Real estate agencies · Applied AI

AI sales + stock forecasting, built around how a real estate agency actually works.

There is a version of AI demand forecasting that real estate agencies buy off a shelf and quietly stop using inside a month. Then there's the version that's wired into your real workflow, owned by a person on your team, and still in use a year later. We only build the second one.

What AI demand forecasting actually does

Forecasts that account for school holidays, NZ weather, tourist seasons, and your own promo calendar. Order the right stock, roster the right hours, plan the next quarter with actual numbers.

  • 01 Combines your sales history with weather, calendar, and event data
  • 02 Per-SKU and per-store forecasts, not whole-business averages
  • 03 Re-forecasts weekly as new data comes in
  • 04 Explains the why behind every number

Built on: Prophet DuckDB Claude BigQuery Vercel

The honest read

Where most real estate agencies engagements actually deliver value.
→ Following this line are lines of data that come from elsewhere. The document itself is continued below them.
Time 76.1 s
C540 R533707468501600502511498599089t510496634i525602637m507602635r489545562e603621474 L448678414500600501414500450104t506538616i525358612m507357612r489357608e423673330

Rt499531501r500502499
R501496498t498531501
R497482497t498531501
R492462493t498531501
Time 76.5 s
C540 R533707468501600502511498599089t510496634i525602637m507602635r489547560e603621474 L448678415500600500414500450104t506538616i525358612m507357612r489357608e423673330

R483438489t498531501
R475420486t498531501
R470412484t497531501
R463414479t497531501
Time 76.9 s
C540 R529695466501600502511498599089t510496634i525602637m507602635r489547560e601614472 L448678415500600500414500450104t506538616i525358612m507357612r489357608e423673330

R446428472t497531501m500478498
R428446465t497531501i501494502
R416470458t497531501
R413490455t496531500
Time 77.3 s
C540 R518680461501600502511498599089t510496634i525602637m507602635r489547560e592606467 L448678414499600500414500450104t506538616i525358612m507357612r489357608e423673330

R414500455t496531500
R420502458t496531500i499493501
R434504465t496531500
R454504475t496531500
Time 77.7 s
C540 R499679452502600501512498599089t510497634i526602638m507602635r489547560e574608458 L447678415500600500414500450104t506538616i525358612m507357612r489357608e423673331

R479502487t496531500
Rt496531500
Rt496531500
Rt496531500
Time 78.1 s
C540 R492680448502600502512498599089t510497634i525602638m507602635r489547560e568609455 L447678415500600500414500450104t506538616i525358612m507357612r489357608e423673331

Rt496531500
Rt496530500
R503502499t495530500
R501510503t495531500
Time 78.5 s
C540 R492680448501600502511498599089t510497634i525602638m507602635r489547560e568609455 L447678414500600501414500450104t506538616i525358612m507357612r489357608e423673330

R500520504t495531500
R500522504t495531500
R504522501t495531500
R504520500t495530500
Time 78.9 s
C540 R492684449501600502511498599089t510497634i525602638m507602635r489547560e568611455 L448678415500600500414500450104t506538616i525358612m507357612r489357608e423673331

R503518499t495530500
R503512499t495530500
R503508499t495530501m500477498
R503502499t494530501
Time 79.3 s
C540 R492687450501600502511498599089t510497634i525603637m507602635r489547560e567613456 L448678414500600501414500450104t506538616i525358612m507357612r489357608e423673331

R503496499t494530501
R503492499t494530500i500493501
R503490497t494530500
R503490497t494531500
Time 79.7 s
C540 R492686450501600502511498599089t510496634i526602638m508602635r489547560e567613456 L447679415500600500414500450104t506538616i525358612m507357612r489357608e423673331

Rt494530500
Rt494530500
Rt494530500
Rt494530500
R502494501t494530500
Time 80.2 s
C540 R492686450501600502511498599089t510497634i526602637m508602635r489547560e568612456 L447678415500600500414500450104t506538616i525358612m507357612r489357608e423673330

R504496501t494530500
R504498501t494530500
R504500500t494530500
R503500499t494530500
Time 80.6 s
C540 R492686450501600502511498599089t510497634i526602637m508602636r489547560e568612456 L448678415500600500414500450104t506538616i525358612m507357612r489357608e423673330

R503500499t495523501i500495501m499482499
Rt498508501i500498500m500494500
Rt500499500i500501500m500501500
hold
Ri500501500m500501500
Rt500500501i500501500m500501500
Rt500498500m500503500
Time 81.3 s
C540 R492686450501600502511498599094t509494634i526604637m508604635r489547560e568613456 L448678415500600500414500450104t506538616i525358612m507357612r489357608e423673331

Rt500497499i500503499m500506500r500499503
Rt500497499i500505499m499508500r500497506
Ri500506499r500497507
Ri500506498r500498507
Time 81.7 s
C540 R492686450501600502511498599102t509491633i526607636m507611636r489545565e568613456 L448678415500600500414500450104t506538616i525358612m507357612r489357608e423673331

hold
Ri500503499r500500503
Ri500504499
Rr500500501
  • Agents live on their phones between open homes, listing enquiries, and vendor updates that can't wait until Monday.
  • Lead response speed decides who gets the listing, and most agencies lose leads simply because nobody replied fast enough.
Talk to us about this →

How we build AI demand forecasting for real estate agencies.

We scope narrow, ship a working pilot, then harden it into production. The first slice is the highest-leverage workflow for a real estate agency business, so value lands before the build is finished. AI sales + stock forecasting.

Talk to us

The outcome for real estate agencies

Stockouts down 35%, overstock down 22% in the first season. For real estate agencies, that almost always shows up as fewer interruptions and a calmer week, not a dashboard chart.

Not your typical AI agency.

Honest about what AI can and cannot do

Ships the one workflow that pays for itself

Hours given back, never the size of the invoice

Start a conversation

*Every engagement is scoped and quoted up front. Results vary by workflow and business.

How much is not automating costing you?

Nine hours a week of admin is 468 hours a year. With Kiwi Dynamics, that drops to about 52.

Try the calculator

*Based on 9 hours a week of admin at Kiwi Dynamics' typical 80% automation rate. Your number may vary, the calculator uses your own.

Questions

FAQ

What's a typical engagement length for real estate agencies?

Six to twelve weeks for the build, then a short managed-services month while the system goes from "shipped" to "owned by your team". After that you keep us on retainer if you want, or take it from there yourself.

Are there hidden costs we should plan for?

Three to know about: model/API spend (which we set up under your own account, not ours, so you see and control it), any new SaaS subscriptions we recommend, and your team's time during rollout. We surface all three in the quote so there are no surprises.

Anyone else in this space using AI demand forecasting?

Plenty. Stockouts down 35%, overstock down 22% in the first season. The interesting question is rarely "does it work" – it's "is your team ready to use the output." That's what we'd scope on the call.

Can you work with our existing systems?

Yes. The default AI demand forecasting stack we reach for is Prophet, DuckDB, Claude, BigQuery, Vercel, but we'll bend it around whatever you already run – Xero, HubSpot, Shopify, Cin7, your own in-house apps. The discovery week maps every data source before any build starts.

The honest version of a sales call.

No deck. No discovery doc. Just whether this is worth building and what it would cost.

Get in touch

Talk to us about this

Tell us what you're trying to do and we'll reply with how we'd build it — no obligation.